Caching Misconfiguration

Setting Cache-Control: max-age=86400 on a login page causes browsers to show a cached version instead of the current one. Missing Vary on content-negotiated responses causes the wrong variant to be served from cache.

Fix: use no-store for sensitive pages; add Vary for negotiated responses.

Duplicate Headers

Multiple Content-Type headers (from both the origin server and a proxy adding its own) cause undefined behaviour. Set-Cookie is the only header that intentionally appears multiple times.

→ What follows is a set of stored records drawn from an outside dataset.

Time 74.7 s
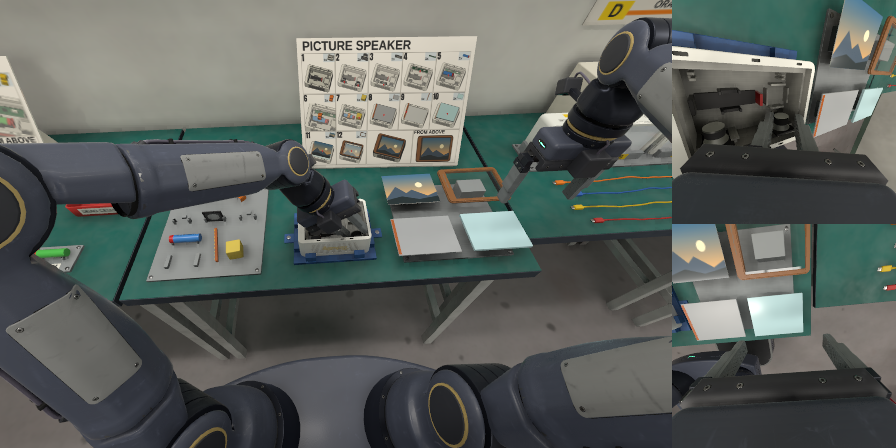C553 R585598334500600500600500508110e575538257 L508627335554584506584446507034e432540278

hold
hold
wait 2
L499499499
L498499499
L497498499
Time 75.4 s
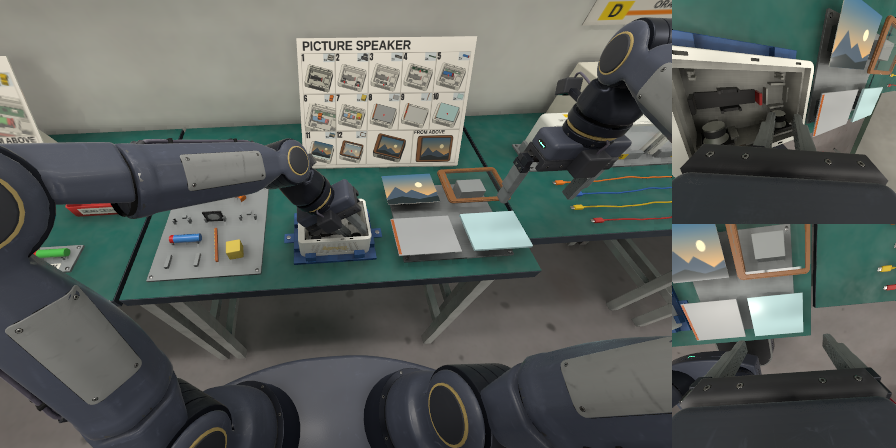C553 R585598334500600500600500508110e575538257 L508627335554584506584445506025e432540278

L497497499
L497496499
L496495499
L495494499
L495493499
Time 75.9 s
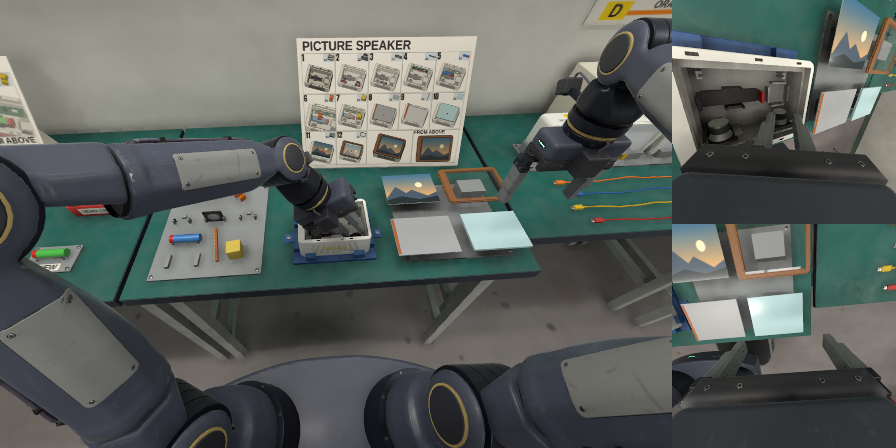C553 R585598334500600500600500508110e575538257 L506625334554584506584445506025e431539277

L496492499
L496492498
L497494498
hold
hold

Fix: audit header output at each layer — origin, proxy, CDN — to detect duplicates.

Debugging Workflows

API Request Debugging

  1. Open browser DevTools → Network tab → click the failing request.
  2. Copy the request headers. Paste into HTTP Header Analyzer to categorize and audit them.
  3. Check Authorization — is the token present? Has it expired?
  4. Check Content-Type on POST/PUT — does it match what the server expects?
  5. Check the response Access-Control-Allow-Origin — does it match your origin?

Inspecting Cookies from Headers

Copy the raw Cookie or Set-Cookie header value and paste it into the Cookie Parser to see each name-value pair decoded, with duplicate and encoding detection.

Checking User-Agent Strings

When server-side logic branches on the User-Agent header (bot detection, device-specific responses), paste the header value into the User Agent Parser to decode browser, OS, device, and bot status.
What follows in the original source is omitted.